In response to Lorenzo's editorial:
"At its heart, Aspen is a tourist town, a ski resort. The focus should be on short-term visits… Recently...there has been a paradigm shift from renting to selling Aspen — as in permanently. … Personally I’m a little more comfortable with renting Aspen — when you’re done with it, I want it back."
Yep, at it's inflated squeaky balloon 2008 level there was a realtor in every other downtown building. By the 2009 we'd lost over 40 of those downtown businesses realtor and retailer alike. It's even simpler than penthouses vs hotel rooms… it's putting all your eggs in one basket and those of us with Depression era parents know all about the wisdom of putting all your eggs in one basket. Don't. Just don't.
Yep, I'd rather have tourists for 6 months high service industry pressure followed by 6 months of glorious I can turkey bowl down Durant off season than 2 weeks of second homeowner cyclone followed by 50 weeks of dark dusty silence.
Oh but there is soooo much construction now and everybody wants to tear down and build something new and it's sooooo tempting just to try and monkey wrench it all. Monkey Wrenching is nothing new. Fritz chained himself to the tree in front of the Miner's Building construction site. For years we've waved our zoning code stick in the face of the great big development elephant. How is that stick waving strategy working for the "no development" contingent? The Miner's Building went up, the Ritz (Saint Regis) went up, the Art Museum went up.

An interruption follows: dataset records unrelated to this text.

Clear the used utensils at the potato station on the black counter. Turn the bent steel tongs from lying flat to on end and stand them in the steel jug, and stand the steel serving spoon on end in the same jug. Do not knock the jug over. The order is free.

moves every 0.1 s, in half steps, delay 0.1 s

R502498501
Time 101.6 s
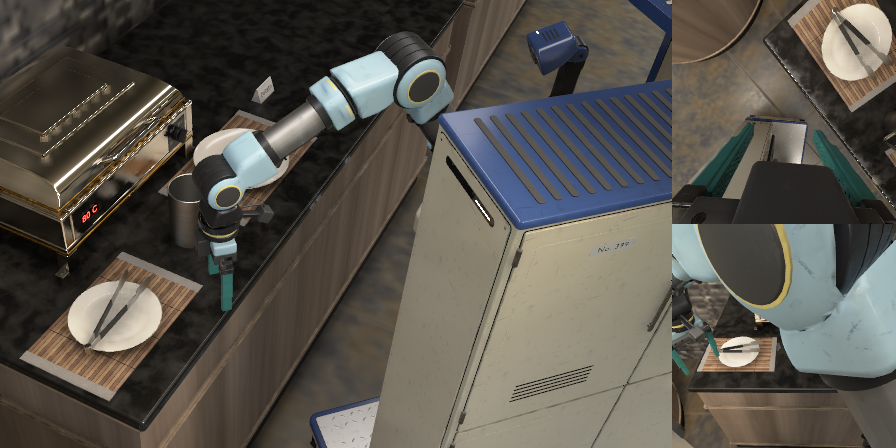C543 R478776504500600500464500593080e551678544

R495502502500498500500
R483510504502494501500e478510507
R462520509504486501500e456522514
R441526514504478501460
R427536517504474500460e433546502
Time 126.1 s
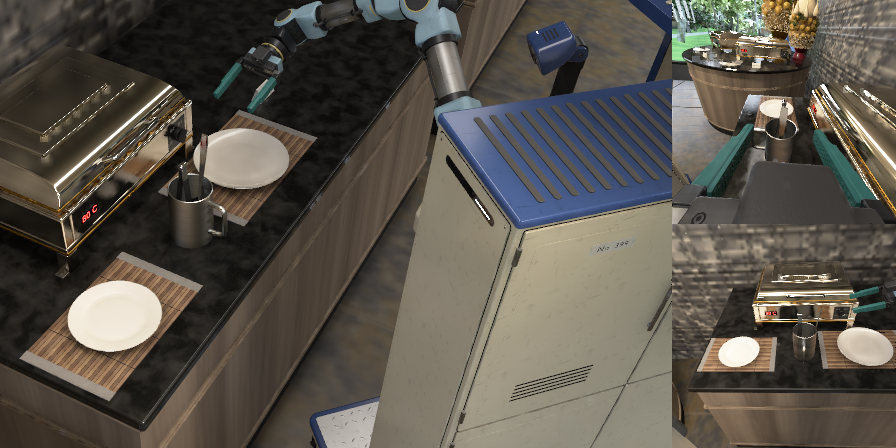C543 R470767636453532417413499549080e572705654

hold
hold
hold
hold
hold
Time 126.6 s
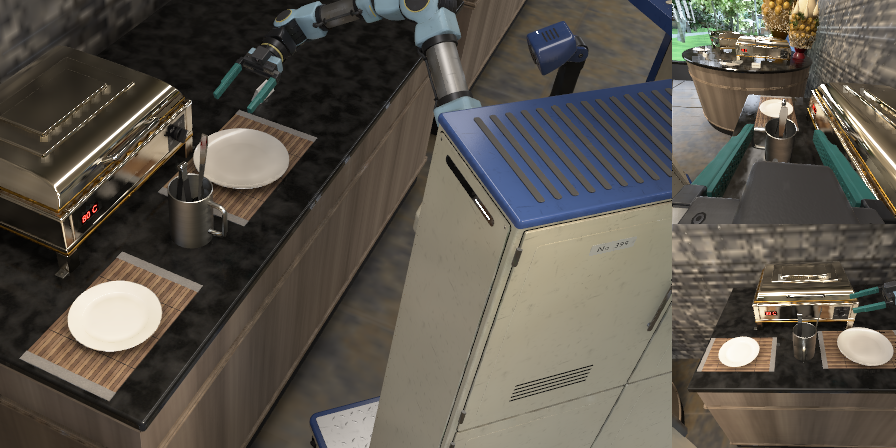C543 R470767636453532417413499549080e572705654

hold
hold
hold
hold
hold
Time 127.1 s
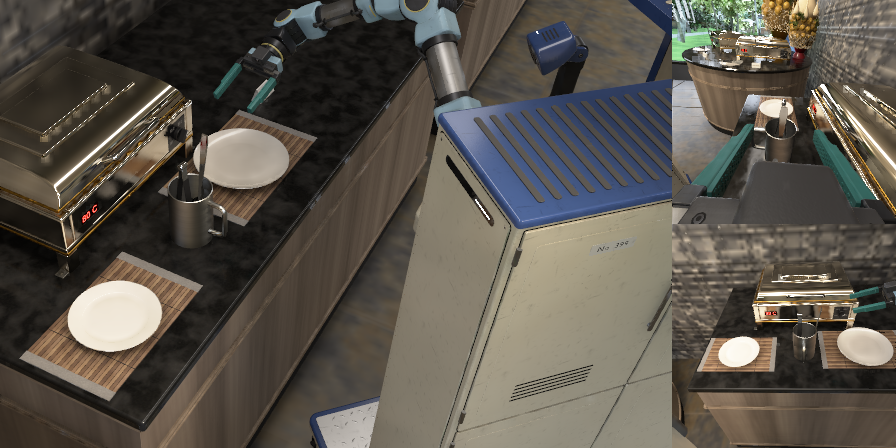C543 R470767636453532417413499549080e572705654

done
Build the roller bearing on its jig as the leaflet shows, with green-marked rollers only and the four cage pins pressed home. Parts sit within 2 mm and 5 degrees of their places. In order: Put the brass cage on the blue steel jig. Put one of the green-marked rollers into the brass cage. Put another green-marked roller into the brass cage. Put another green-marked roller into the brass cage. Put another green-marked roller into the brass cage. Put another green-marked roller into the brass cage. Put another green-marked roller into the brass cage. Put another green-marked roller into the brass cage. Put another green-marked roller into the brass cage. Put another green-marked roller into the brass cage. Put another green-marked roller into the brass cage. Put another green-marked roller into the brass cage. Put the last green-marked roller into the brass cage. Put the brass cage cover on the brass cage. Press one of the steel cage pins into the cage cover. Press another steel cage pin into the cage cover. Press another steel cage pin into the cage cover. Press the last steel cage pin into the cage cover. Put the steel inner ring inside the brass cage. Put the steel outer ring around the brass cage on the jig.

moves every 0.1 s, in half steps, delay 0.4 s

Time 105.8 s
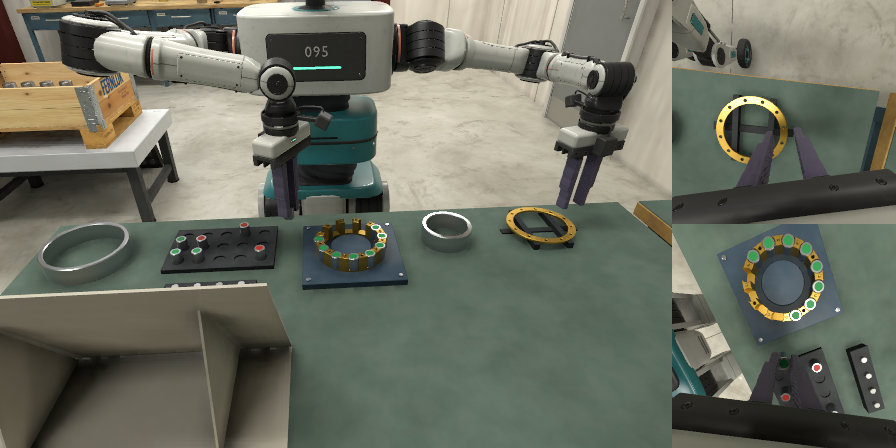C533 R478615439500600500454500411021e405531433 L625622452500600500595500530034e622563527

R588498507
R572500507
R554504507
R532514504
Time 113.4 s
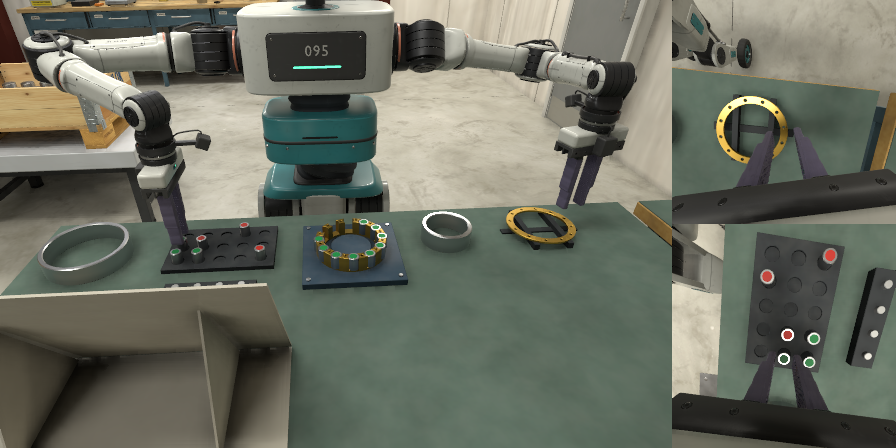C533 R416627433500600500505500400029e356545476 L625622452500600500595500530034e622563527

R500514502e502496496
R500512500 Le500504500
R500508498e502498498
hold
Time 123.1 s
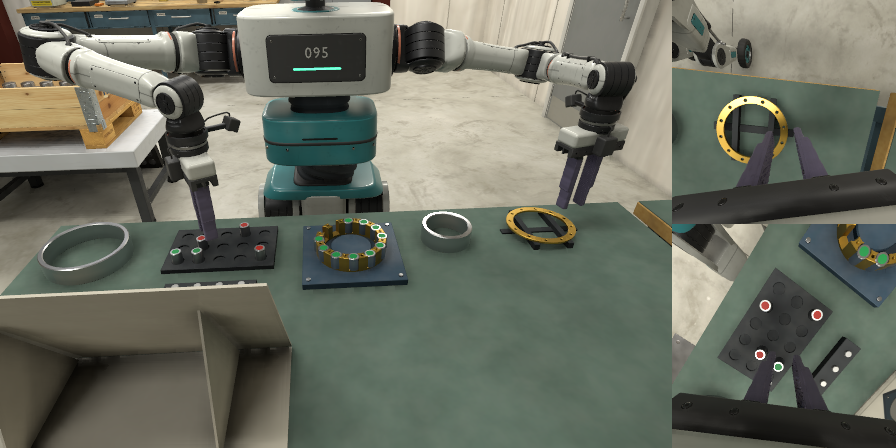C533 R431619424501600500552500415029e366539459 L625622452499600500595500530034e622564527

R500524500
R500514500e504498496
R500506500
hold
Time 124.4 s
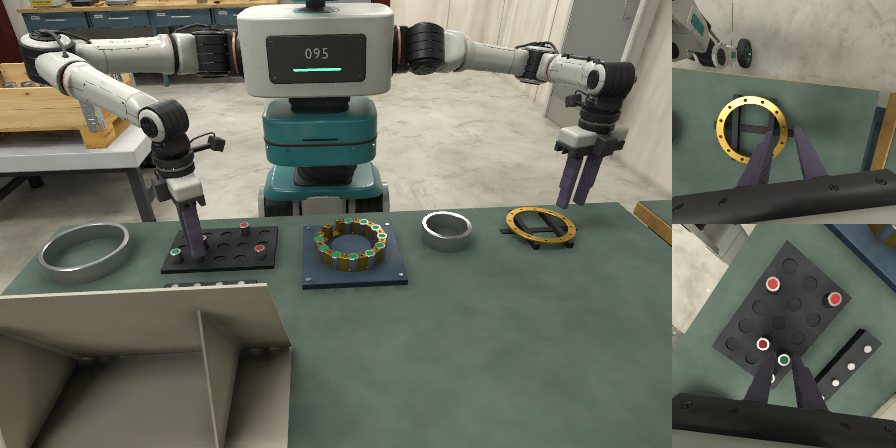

Now we're going to spend $20K on a public vote on Base 1. Heaven forbid we should spend that time and money on developing a community with more diversity or on fixing the draconian code- but that's different letter.
Saying "NO" to development now only means bigger and badder development next time. That's our track record.
FYI Lorenzo, AirBNB- not so bad. Of course you can't advertise there if you're in affordable housing so the chances of it being "affordable" lodging in Aspen is nil.